Knee OA recently ranked as the 11th highest contributor to global disability and 38th in disability-adjusted life years. While current treatments of OA act to improve the symptoms of the disease, none have been shown to treat the underlying cause or assist in reversing the resulting cartilage damage. Furthermore, treatments such as nonsteroidal anti-inflammatory drugs and analgesics are associated with adverse effects of the cardiovascular and gastrointestinal system when used for long durations. In recent years, biological treatments such as PRP and bone marrow aspirate concentrate have gained traction owing to their safety and minimal invasiveness. Recently, hUC-MSCs have gained interest because of their potentially greater proliferative capacity without the ethical controversy of using human embryonic stem cells. The general premise is that perhaps hUC-MSCs could protect degradation of cartilage and bone in OA by increasing the expression of chondrocytes as well as inducing anti-inflammatory properties, which no other therapy has been shown to do. hUC-MSCs have an extensive application clinically, as they have a higher proliferative potential as well as a lower immunogenicity than MSCs from other sources such as the bone marrow and adipose tissue. As umbilical cords are considered medical waste and discarded, there is an abundant supply of these types of cells, which minimizes the medical risks for the donor and diminishes the ethical concerns.

While this systematic review demonstrates positive outcomes of hUC-MSCs in the treatment of knee OA, further high-quality studies are needed to compare this with other treatments to determine its comparative efficacy. This may include non–stem cell treatments such as HA or PRP injections, as well as stem cells derived from other harvest sites. Furthermore, long-term follow-up studies are needed to fully assess clinical outcomes and long-term safety. The cost of this treatment must be further characterized to determine its applicability to the general population presenting with knee OA and the cost-benefit ratio. As it is currently not approved by the US Food and Drug Administration (FDA), many patients are forced to go overseas to seek such treatment. Patients are forced to pay out of pocket, which could cost an individual between $8,000 and $30,000. Because the use of hUC-MSCs for the treatment of knee OA is not FDA approved, physicians in the United States cannot perform these treatments unless actively participating in an FDA clinical trial.

MSCs are not without systemic adverse effects. A meta-analysis evaluated the safety of MSC therapy over a 15-year period and found MSC administration to be associated significantly with transient fever, administration-site adverse events, constipation, fatigue, and sleeplessness.
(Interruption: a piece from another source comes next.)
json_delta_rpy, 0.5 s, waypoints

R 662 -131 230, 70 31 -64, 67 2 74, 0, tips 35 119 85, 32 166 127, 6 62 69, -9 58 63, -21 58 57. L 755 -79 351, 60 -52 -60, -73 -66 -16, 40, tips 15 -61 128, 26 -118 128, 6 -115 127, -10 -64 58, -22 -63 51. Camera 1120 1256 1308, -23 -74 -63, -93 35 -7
Despite these obstacles, there is evidence showing that injection of hUC-MSCs can have beneficial use for the treatment of OA of the knee.

The limitations of this study should be noted. First, most of the studies included in this review were case series, and further studies are needed to compare the efficacy of hUC-MSCs with other forms of treatment for knee OA. Follow-up was limited to a mean of just under 2 years, and future studies should report on the mid- to long-term outcomes of this treatment. There was heterogeneity in the isolation, injection, and administration techniques across studies. There was also heterogeneity across studies regarding the degree of OA of in included patients. Three studies included HA as part of the injection solution. HA has been shown to improve knee function and pain in patients with knee OA, making it difficult to assess whether the positive outcomes in these studies were owing to the effect of HA or hUC-MSCs.

Conclusion

Patients undergoing treatment of knee OA with hUC-MSCs might be expected to experience improvements in clinical outcomes. Additional high-quality randomized studies are needed to better determine the efficacy of hUC-MSCs for the treatment of knee OA.